I’m expecting a property-friendly budget today.
The budget is shaping up to be a pretty property friendly.
On the whole, the budget is going to maintain a stimulus footing. There’s more money going into the economy through spending than there is coming out through taxes.
And it will be true that the budget bottom line that we used to care about so much is improving. The economy is going great guns, and a commodity boom is funnelling huge amounts of cash into government coffers.
But despite the projected improvement, the federal budge will remain well and truly in the red going forward.
And that’s cool. I’m ok with that.
The experience in India shows us that the global pandemic is still with us. And it’s like a fire. You can put it out in one corner of globe, but until its extinguished everywhere, you’re always at risk.
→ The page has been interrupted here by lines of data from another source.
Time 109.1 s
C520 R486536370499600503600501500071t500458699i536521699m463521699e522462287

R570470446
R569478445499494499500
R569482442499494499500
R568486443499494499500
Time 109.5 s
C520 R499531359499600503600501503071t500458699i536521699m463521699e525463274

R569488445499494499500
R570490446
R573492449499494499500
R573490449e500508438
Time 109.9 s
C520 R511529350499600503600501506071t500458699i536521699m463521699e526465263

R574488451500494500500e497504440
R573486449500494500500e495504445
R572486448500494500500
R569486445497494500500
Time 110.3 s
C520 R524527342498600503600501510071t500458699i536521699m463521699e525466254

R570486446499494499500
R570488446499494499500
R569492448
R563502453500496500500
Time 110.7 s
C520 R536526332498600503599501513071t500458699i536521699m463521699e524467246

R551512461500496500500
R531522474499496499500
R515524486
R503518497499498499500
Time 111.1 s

So let’s not get complacent just yet.
So we can expect the money to keep flowing, with a particular focus on infrastructure.
And we know from the information leaked already that there’s going to be a few sweeteners for the housing market.
The list, according to the AFR, looks like this:
- An extra 10,000 places will be made available under the New Home Guarantee, allowing first home buyers to buy a place with as little as a 5 per cent deposit, while the amount of money that can be released from their superannuation will be lifted to $50,000.
- More than 10,000 single parents will be allowed to buy a home with a 2 per cent deposit under a separate government-guaranteed home loan scheme targeting women.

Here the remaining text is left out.